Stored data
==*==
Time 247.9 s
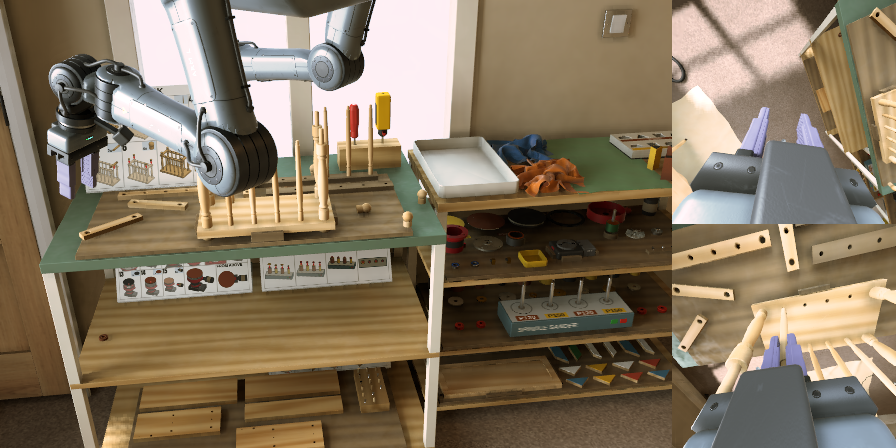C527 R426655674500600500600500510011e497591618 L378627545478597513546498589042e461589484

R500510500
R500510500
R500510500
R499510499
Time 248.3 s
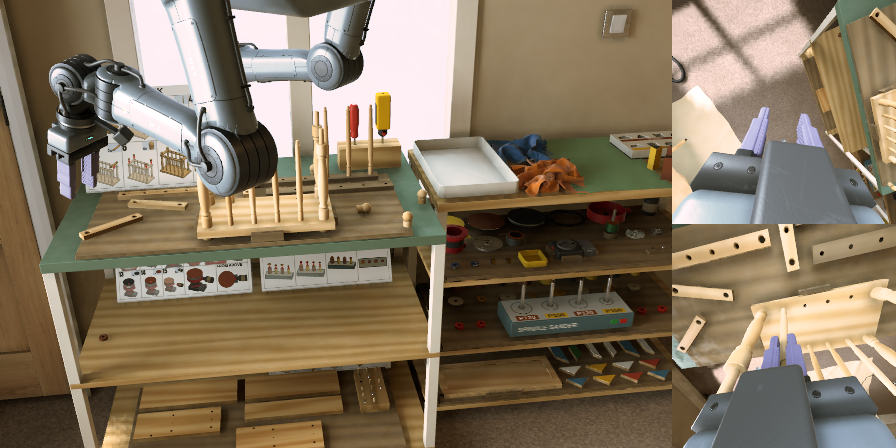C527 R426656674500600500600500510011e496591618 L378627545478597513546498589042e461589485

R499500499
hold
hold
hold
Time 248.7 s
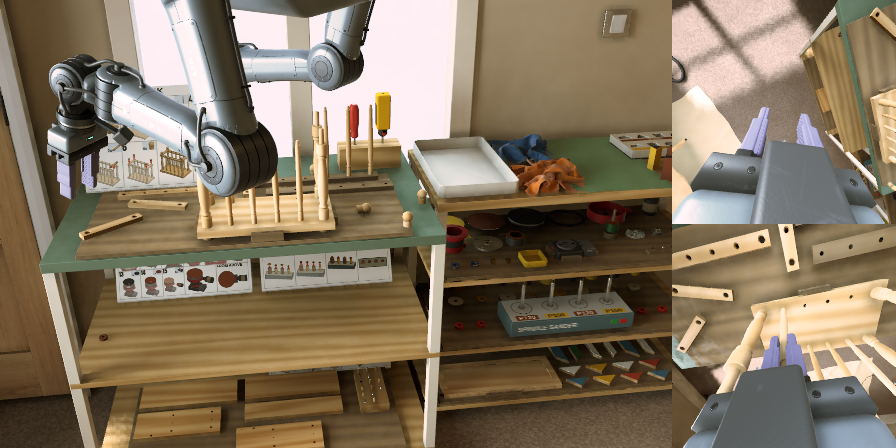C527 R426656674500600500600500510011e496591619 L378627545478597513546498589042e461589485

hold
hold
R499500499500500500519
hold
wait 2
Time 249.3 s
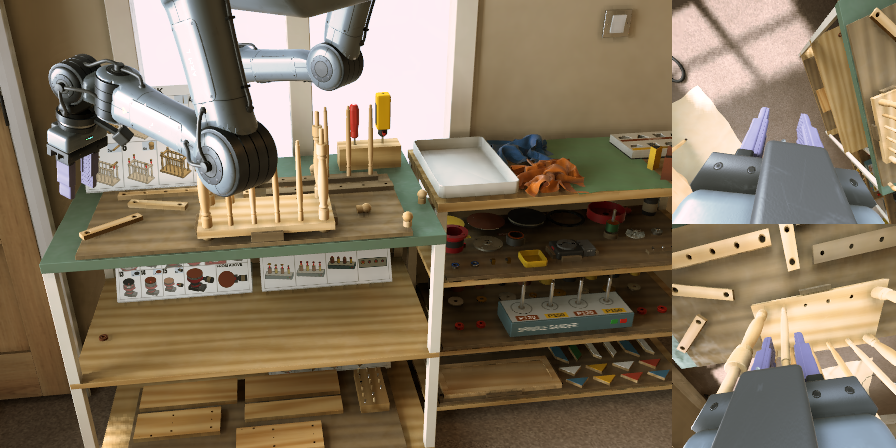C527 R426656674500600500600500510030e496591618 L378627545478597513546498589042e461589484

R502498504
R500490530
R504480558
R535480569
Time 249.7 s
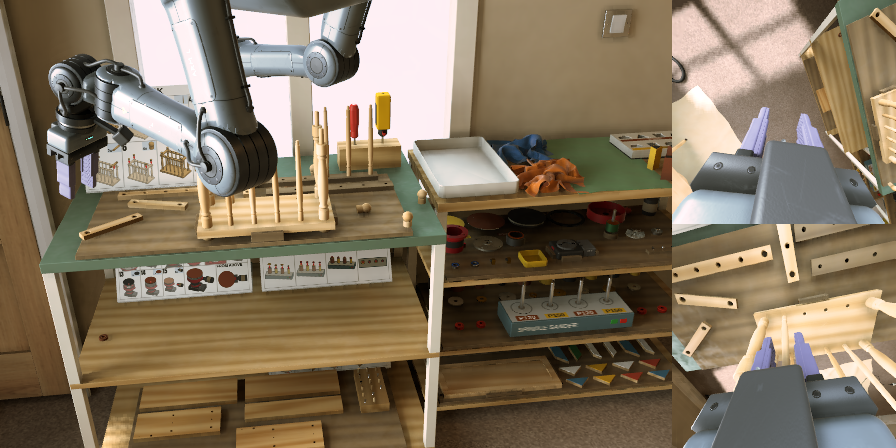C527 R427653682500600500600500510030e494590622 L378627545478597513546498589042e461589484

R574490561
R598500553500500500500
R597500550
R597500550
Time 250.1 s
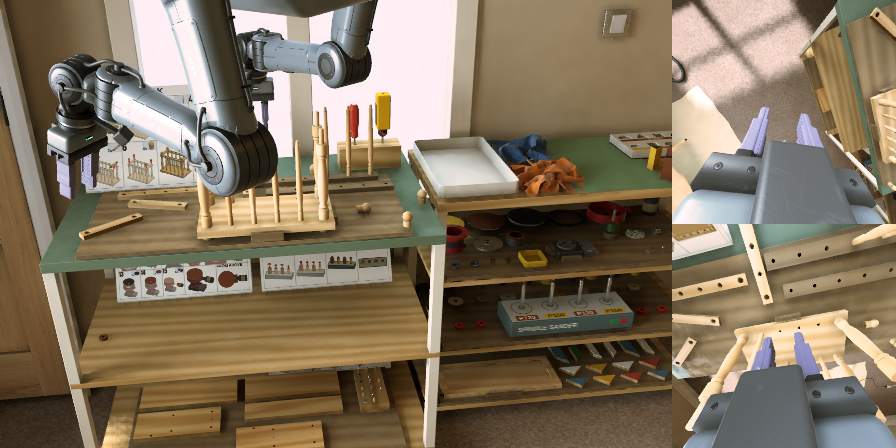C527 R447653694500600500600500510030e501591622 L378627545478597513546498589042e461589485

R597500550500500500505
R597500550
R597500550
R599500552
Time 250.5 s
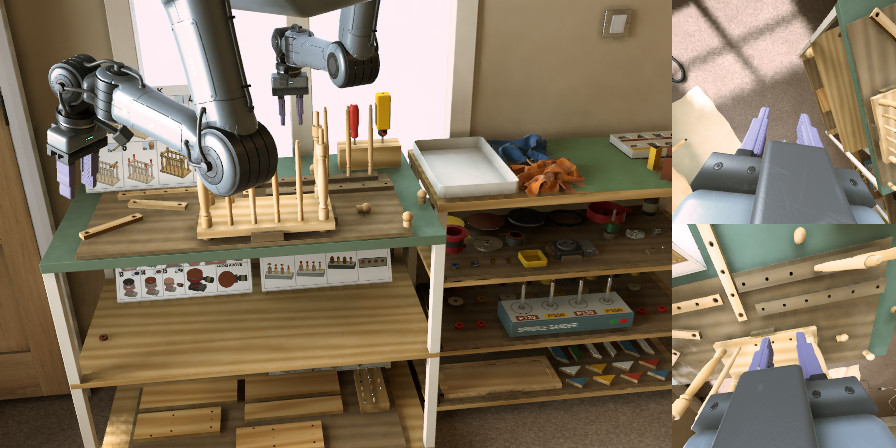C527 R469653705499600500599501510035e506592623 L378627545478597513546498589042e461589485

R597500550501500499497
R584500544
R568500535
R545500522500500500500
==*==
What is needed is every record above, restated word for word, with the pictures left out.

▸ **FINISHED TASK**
Time 247.9 s
C527 R426655674500600500600500510011e497591618 L378627545478597513546498589042e461589484

R500510500
R500510500
R500510500
R499510499
Time 248.3 s
C527 R426656674500600500600500510011e496591618 L378627545478597513546498589042e461589485

R499500499
hold
hold
hold
Time 248.7 s
C527 R426656674500600500600500510011e496591619 L378627545478597513546498589042e461589485

hold
hold
R499500499500500500519
hold
wait 2
Time 249.3 s
C527 R426656674500600500600500510030e496591618 L378627545478597513546498589042e461589484

R502498504
R500490530
R504480558
R535480569
Time 249.7 s
C527 R427653682500600500600500510030e494590622 L378627545478597513546498589042e461589484

R574490561
R598500553500500500500
R597500550
R597500550
Time 250.1 s
C527 R447653694500600500600500510030e501591622 L378627545478597513546498589042e461589485

R597500550500500500505
R597500550
R597500550
R599500552
Time 250.5 s
C527 R469653705499600500599501510035e506592623 L378627545478597513546498589042e461589485

R597500550501500499497
R584500544
R568500535
R545500522500500500500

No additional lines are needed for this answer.